SHELNUTT: My sister-in-law is pregnant, and my cousins have little, tiny babies. You know, my grandmas are older, and Cole has a lot of older people in his family. And so it’s a lot of responsibility to be making this decision on behalf of 200 people who could be there.
So what’s an engaged couple to do? Elope? Make a quick trip to the justice of the peace? In some counties, even courts are closed, making that prospect a difficult one. Taylor thought about making their wedding very small and carrying on with the April 11th date. But there are hang-ups with that idea too.
SHELNUTT: It’s hard for me thinking through the backup options too, because I do feel like you lose the specialness, and I feel like even if we were to do a small ceremony now and have the actual big wedding later, I would be kind of faking it at that point.
If they cancel, they’ll face a long to-do list: notify guests, negotiate with vendors for refunds, cancel hotel blocks, and so on.
Wedding industry professionals are feeling the effects of these cancellations already. So many vendors—like florists and caterers—already operate on razor-thin margins.

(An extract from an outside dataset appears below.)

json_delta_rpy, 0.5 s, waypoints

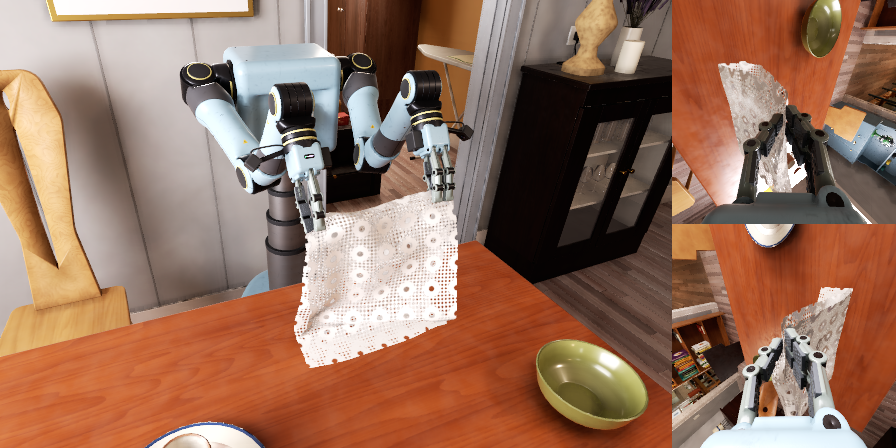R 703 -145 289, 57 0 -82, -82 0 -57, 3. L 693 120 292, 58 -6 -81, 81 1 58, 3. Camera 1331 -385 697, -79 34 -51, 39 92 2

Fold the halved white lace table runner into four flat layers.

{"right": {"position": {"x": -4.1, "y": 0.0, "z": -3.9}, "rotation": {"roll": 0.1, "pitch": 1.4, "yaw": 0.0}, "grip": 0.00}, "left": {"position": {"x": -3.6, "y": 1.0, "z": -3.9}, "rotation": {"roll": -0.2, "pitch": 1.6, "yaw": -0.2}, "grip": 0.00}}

Caroline Fair is a high-end wedding planner in Dallas. She and her colleagues are planning to push for postponements rather than outright cancellations; and then waive the normal change fees associated with something like that.
FAIR: The first thing that people might do is go to social media and say, I can’t believe my florist just charged me a fee to move the date when it’s out of my control. My personal thoughts on that are just showing people compassion and grace in this uncertain time. And um, I think we’ll all make it back in the end.
For now, Shelnutt and Mund are loosening their grip on April 11. They picked up their marriage license, just in case the Dallas courts close. The unknown is hard, but they’re hanging on to hope.
SHELNUTT: In all the uncertainty and all the unknowns, we have to keep telling ourselves the things we do know. And that is, we know that the Lord is our good. We know he is sovereign. We know he’s in control and we know he’s not surprised by this.
Reporting for WORLD, I’m Katie Gaultney in Dallas, Texas.